135 S.W. 573 | Tex. Crim. App. | 1911
Appellant was indicted in the District Court of Potter County, charged with the offense of burglary. Upon a trial he was adjudged guilty and sentenced to the penitentiary for two years.
The three bills of exception in the record relate to a portion of the testimony of G.M. Jenkins. Mr. Jenkins testified that he was in charge of Taylor Flats, in Amarillo, and rented room 14 to E.E. Young. That defendant, about a week prior to the alleged burglary, came and wanted to know if he desired to sell out; that defendant's mother was desirious of coming to that country; that at the time of said conversation he rented room 16, adjoining the room occupied by Young; that on the morning of the burglary he had cleaned up the rooms and cleaned up the room occupied by Young about 8:30 in the morning and closed the door. That thereafter on the same morning he was at the postoffice and saw defendant coming from the direction of Taylor Flats. In the afternoon after learning of the theft or burglary, defendant not having come to dinner, he went with an officer and searched the town of Amarillo for defendant, and failed to *653
find him. All this testimony was admissible, we think, when the further fact appears that defendant was arrested in Dallam County a day or so thereafter and had the stolen goods in his possession. No one saw defendant enter the room from which the goods were stolen, and the facts and circumstances are admissible showing defendant was at the house, when he went there, when he was seen coming from there, and the further fact of flight; that he immediately left town telling no one where he was going. Cooper v. State,
The court did not err in refusing to give the special charge requested. The room in question is shown to have been rented to E.E. Young, and he was in possession and control of same.
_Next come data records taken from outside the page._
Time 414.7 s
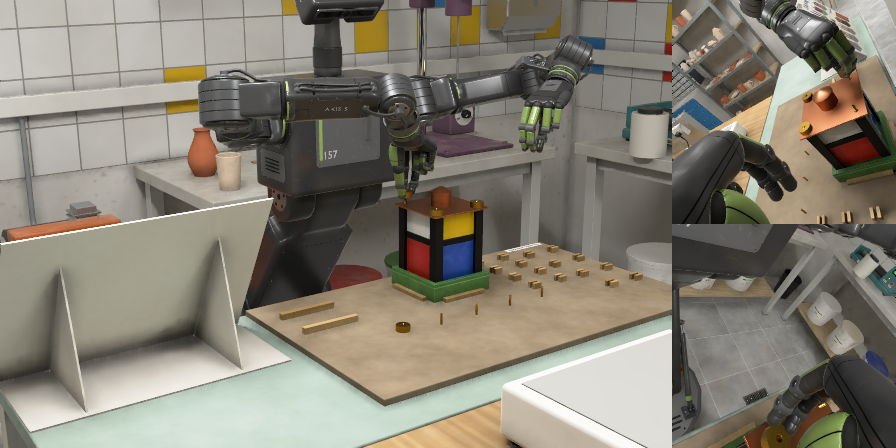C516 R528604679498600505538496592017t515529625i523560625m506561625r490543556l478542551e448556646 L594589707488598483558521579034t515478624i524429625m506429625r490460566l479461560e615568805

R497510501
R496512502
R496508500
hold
That another was the real owner is immaterial, as the indictment alleged that the room burglariously entered was then and there used and occupied as a place of residence by the person from whom the goods were stolen, and the evidence sustains the allegation. Sullivan v. State, 13 Texas Crim. App., 462.
Complaint is made that the court did not charge on the possession of recently stolen property. The record does not disclose at the time of his arrest or at any other time defendant gave any explanation of his possession of the stolen property and it was not error for the court to fail to charge on this issue. Baldwin v. State, 31 Tex.Crim. Rep..
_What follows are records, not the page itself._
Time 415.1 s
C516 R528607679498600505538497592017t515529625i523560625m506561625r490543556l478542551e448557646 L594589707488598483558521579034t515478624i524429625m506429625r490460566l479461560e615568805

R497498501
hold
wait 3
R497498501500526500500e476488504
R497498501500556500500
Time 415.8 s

The appellant complains that the court in defining burglary gave the statutory definition. In this there was no error, as the court in the charge applicable to this defendant instructed them that by the term "breaking" was meant that the entry must be made with actual force, and that as the burglary was alleged to have taken place in the daytime, the jury must be satisfied beyond a reasonable doubt that the entry was made by force in daytime, or they would not convict defendant. Sparks v. State,
Complaint is made that the court instructed the jury that they should not consider, as a circumstance against the defendant, the fact that he failed to testify in his own behalf. The charge given in this case is in almost the exact terms of a charge approved by this court in Unsell v. State,
We have carefully considered every ground of appellant's motion for a new trial, and in regard to the one alleging that the testimony is insufficient to support the verdict we would say that the stolen goods were found in his possession; that he left Amarillo the day of the theft and was arrested in another place; that the morning of the theft when Mr. Jenkins cleaned and closed the door of the room from which the goods were stolen, he was at that time in bed in an adjoining room; that he was afterwards seen coming from that direction, and although he was boarding there, he never returned to the house, are all circumstances which, under a proper charge, as the court *654
gave in this case, the jury would be authorized to find the defendant guilty. Barrett v. State,
In regard to the suggestion that defendant was not indicted in his true name, this is immaterial. Under articles 548 and 549, Code Crim. Proc., he had a right to suggest his true name when the case was called for trial. Not having done so, he can not for the first time complain in this court. Henry v. State,
The judgment is affirmed.
Affirmed.
[Rehearing denied March 29, 1911. — Reporter.]